Reading his first novel, Downriver Drift, it remains mysterious why Bowling decided on fiction rather than a book of poems. It's easy to see from the dramatic compression of the storytelling in his poems why he might be encouraged to write a novel, but Downriver Drift covers much of the same ground as his poetry, employs similar moods, themes and emotional effects, and doesn't enliven the material in any new way. Not that Downriver Drift is devoid of interest, but it fails to show its author's skill in matters not already amply fulfilled by his poems. His lyricism, evocation of physical detail and (to a lesser degree here) his ability to compress a landscape or an event to essential information are on display.
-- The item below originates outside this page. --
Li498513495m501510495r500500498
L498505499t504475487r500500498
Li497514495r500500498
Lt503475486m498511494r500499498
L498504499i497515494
The overall effect, however, is both attenuated and scanty. That the novel seems to lack the urgency of the poems might be expected, but that it also lacks their fullness is more surprising.
Downriver Drift covers a short period of time in the life of the Mawsons (with historical flashbacks whose pacing, as in so much modern fiction, shows its debt to movies), a fishing family living in Chilukthan, at the mouth of the Fraser river. The family consists of Vic and Kathleen, their two sons, Troy and Corbett and a younger daughter, Zoe. In between the boys and Zoe another child died at birth, and this event, thirteen years before the present action in the novel, causes a long-delayed depressive episode for Kathleen, who withdraws from her family and to bed for part of the story. The descriptions of Kathleen's suffering, though careful and delicate, are less affecting, generally, than the poetic sequence, "The Stillborn Child", in Bowling's The Thin Smoke of the Heart, which assumes several voices, including the mother's and the dead child's:
("Mother, they have taken me from the cradle of you,/and I fear the cradle of you was my only one.") From the novel:
She came to view the anniversary, painful as it was, as something she could harbour as her own, something belonging most rightfully to her emotions. That her mother did not prove a threat to that possession revealed just how strongly she needed her mother's vague presence, needed someone more than they needed her. And the child met that requirement too, for he bid her not to weep, year after year, so that she must have come to the cemetery because she needed to do so for her own sake, not for his.
This is carefully observed, but somehow distant. "Vague presence" might describe Kathleen herself, and is perhaps meant to, but it could equally apply to the other characters in the book.
Downriver Drift is otherwise concerned with the daily life of the Mawsons as it relates to the vagaries of the fishing industry, particularly a strike that causes uncertainty, economic hardship and the hint of coming change. We see the passage to adulthoodùincluding sexual passion and dawning economic or political independenceùof Troy and Corbett. Other significant characters in the book include Joe Meers, the butcher (a lonely, socially awkward man), Margo, Corbett's married lover, and a man called Raskin and his abused, delinquent son. Despite broad strokes of character differentiation and plot detail, none of the characters really makes him- or her-self deeply felt. I had trouble keeping the two Mawson brothers, for example, distinct in my imagination.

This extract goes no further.